More on Reimbursement

Senate passes moratorium to Medicare sequester cuts

The 2% cut to Medicare reimbursement is delayed through the end of the year, to the relief of hospital and physician groups.

Susan Morse, Managing Editor

(Getty photo by Michael Duva)(Getty photo by Michael Duva)

The Senate on Thursday passed H.R. 1868, a bill that will prevent the 2% Medicare sequester cuts that hospitals and physicians opposed.

The bill passed with an amendment added by Senators Jeanne Shaheen, D-New Hampshire, and Susan Collins, R-Maine, to delay the Medicare payment cuts through December 31 and ensure that the cost of the delay is paid for.

The bill as amended received overwhelming support in a 90-2 vote. It needed a 60 vote majority for approval and was up against an end-of-March deadline before hospitals and other providers received a 2% cut in their Medicare reimbursement.

The House, which passed H.R. 1868 last week, is expected to approve the amended bill when members return from the congressional recess in two weeks.


The American Hospital Association and the American Medical Association both signaled their approval for preventing reimbursement cuts at a time when many providers are struggling financially to recover from the COVID-19 pandemic.

"America's hospitals and health systems thank the U.S. Senate for working in a bipartisan manner today to extend relief from pending Medicare cuts to doctors and hospitals that would have gone into effect in just a few days," said Rick Pollack, president and CEO of the American Hospital Association. "More than a year into this pandemic, hospitals, health systems and our caregivers remain on the front lines in the fight against the virus by caring for patients and vaccinating communities. While vaccines give us great hope for the future, with over 85,000 new cases and nearly 1,500 deaths due to COVID-19 yesterday alone, according to Johns Hopkins, we are not out of the woods yet and it is in everyone's interest to keep hospitals strong."

Dr. Susan R. Bailey, president of the American Medical Association said, "The Senate wisely acknowledged that cutting Medicare payments during a pandemic was ill-conceived policy. Physician practices are already distressed, and arbitrary 2% across-the-board Medicare cuts would have been devastating. When the House returns after the congressional recess, we hope it will follow suit and pass this needed legislation swiftly and with bipartisan support."

On Thursday, Senators rejected an amendment by Sen. Rick Scott, R-Florida, in a vote of 47 in favor, 50 against. Scott said that while he opposed any cuts to Medicare, his amendment would ensure that all 50 states would be treated equally.

Sen. Dianne Feinstein, D-California, spoke against the Scott amendment, saying the bill fixes a drafting error and did not provide more funds to California or any other state.

Sen.
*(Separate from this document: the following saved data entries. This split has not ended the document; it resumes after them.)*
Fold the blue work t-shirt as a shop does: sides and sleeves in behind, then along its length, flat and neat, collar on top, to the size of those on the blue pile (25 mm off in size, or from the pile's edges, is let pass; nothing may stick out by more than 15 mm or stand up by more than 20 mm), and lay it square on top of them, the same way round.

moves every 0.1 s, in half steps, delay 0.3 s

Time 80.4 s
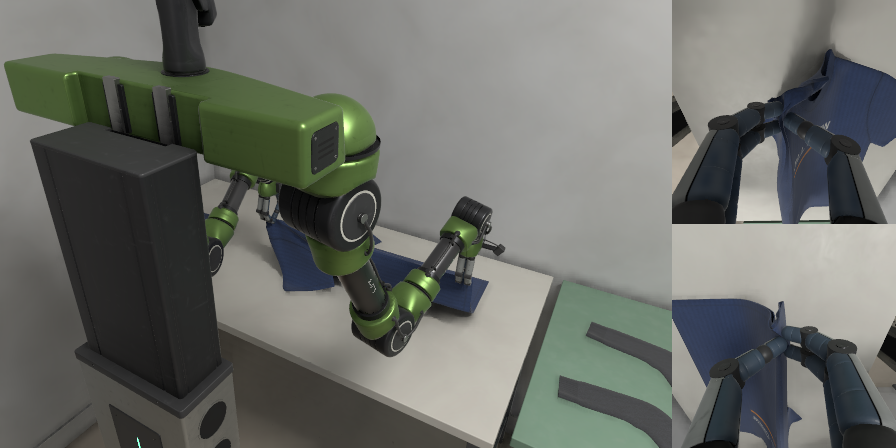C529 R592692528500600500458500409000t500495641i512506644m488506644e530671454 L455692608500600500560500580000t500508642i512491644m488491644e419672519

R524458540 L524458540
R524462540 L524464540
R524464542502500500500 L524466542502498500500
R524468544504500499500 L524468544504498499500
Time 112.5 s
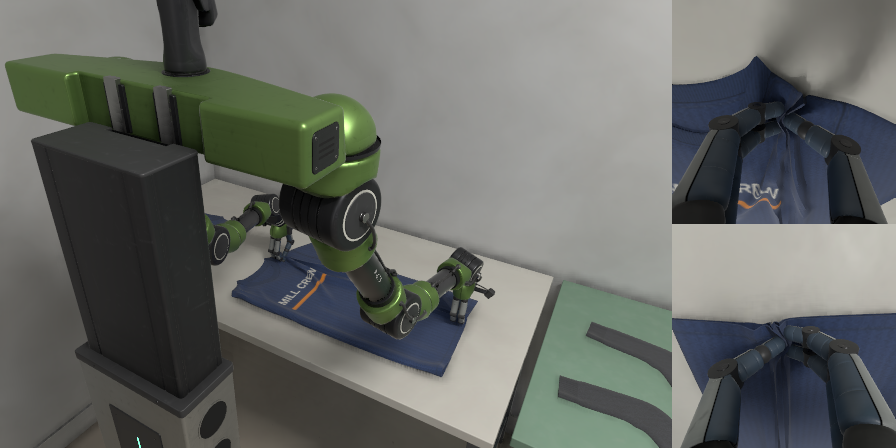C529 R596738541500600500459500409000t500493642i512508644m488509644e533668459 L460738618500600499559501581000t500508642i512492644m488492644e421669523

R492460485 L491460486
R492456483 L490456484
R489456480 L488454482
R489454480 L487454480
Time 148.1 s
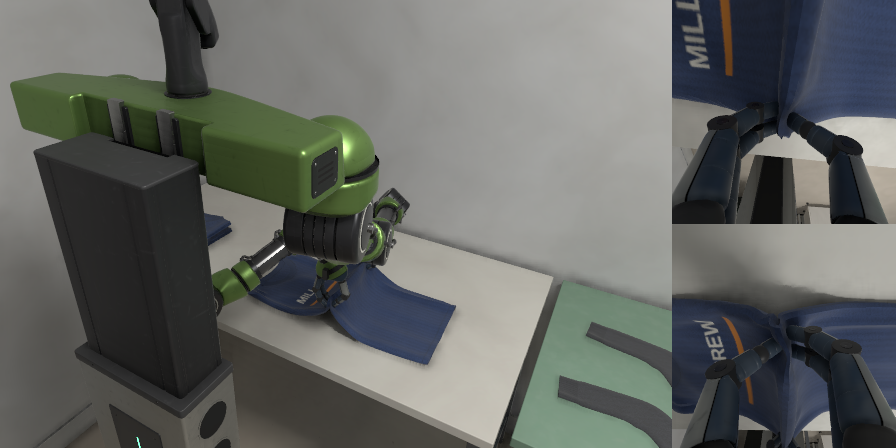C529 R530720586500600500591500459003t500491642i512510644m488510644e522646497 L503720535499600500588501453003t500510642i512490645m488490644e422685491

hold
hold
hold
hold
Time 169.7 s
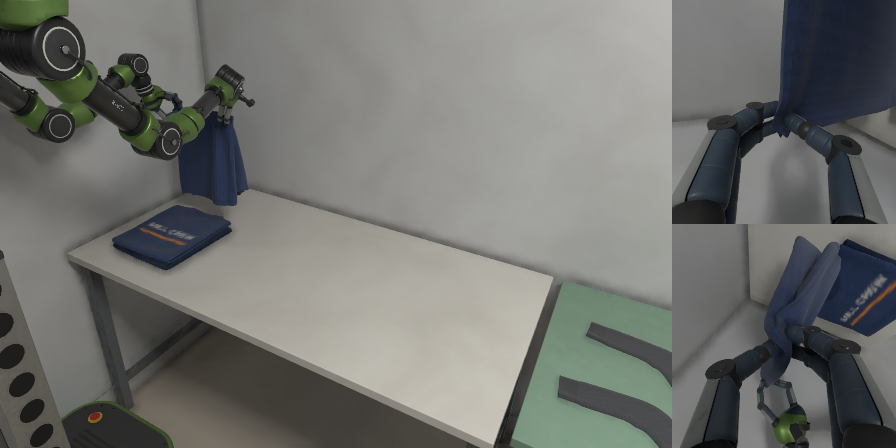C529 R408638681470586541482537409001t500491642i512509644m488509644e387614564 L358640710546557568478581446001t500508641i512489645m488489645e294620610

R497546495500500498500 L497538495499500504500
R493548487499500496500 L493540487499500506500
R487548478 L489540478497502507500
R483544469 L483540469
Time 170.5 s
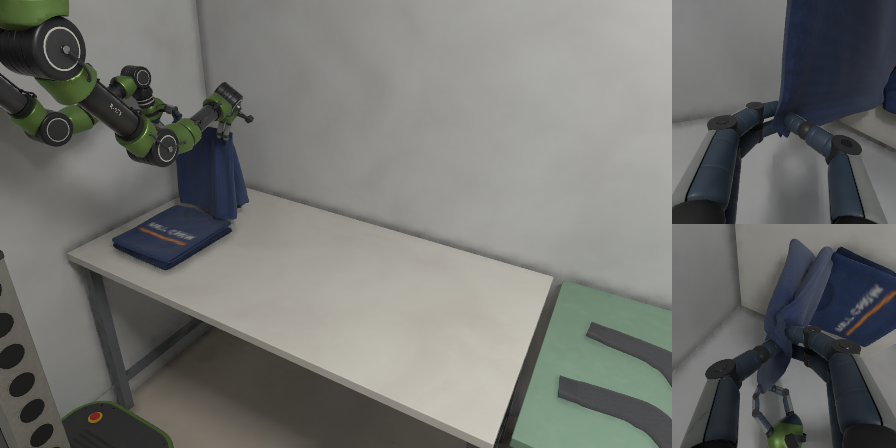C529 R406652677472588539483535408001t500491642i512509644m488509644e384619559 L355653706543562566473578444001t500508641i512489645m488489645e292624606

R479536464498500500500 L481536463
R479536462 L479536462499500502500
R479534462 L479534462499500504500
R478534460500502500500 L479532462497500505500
Mike Braun, R-Indiana, said the bill was to fix a problem in the American Rescue Plan, a "bill that was passed in a rushed manner with no input from Republicans." 

Republicans are concerned and confused about a provision that would prevent states from cutting taxes through 2024. Twenty-one states sent a letter to the Treasury raising concerns about the tax cut prohibition, Braun said.

Sen Joe Manchin, D- West Virginia, said nothing in the act denies states the ability to cut taxes. It simply provides that funding received under the act may not be used to offset the reduction unless it's COVID-19 related, he said.


H.R. 1868 exempts the Medicare sequester cut from the budgetary effects of the Statutory Pay-As-You-Go Act of 2010 that was triggered by passage of the $1.9 trillion COVID-19 relief bill earlier this month.
This week, Senate leaders Chuck Schumer, D-New York and Mitch McConnell, R-Kentucky, reached an agreement to extend the moratorium on the 2% Medicare sequester cut that was set to go into effect on March 31.

Republicans had pushed back against the amount of money in the $1.9 trillion American Rescue Plan. Despite the funding amount, hospitals received no additional relief or loan forgiveness, as requested by the American Hospital Association.

Sen. Rand Paul, R-Kentucky, on Thursday said the deficit has gone from $3 trillion last year to $3.5 trillion this year.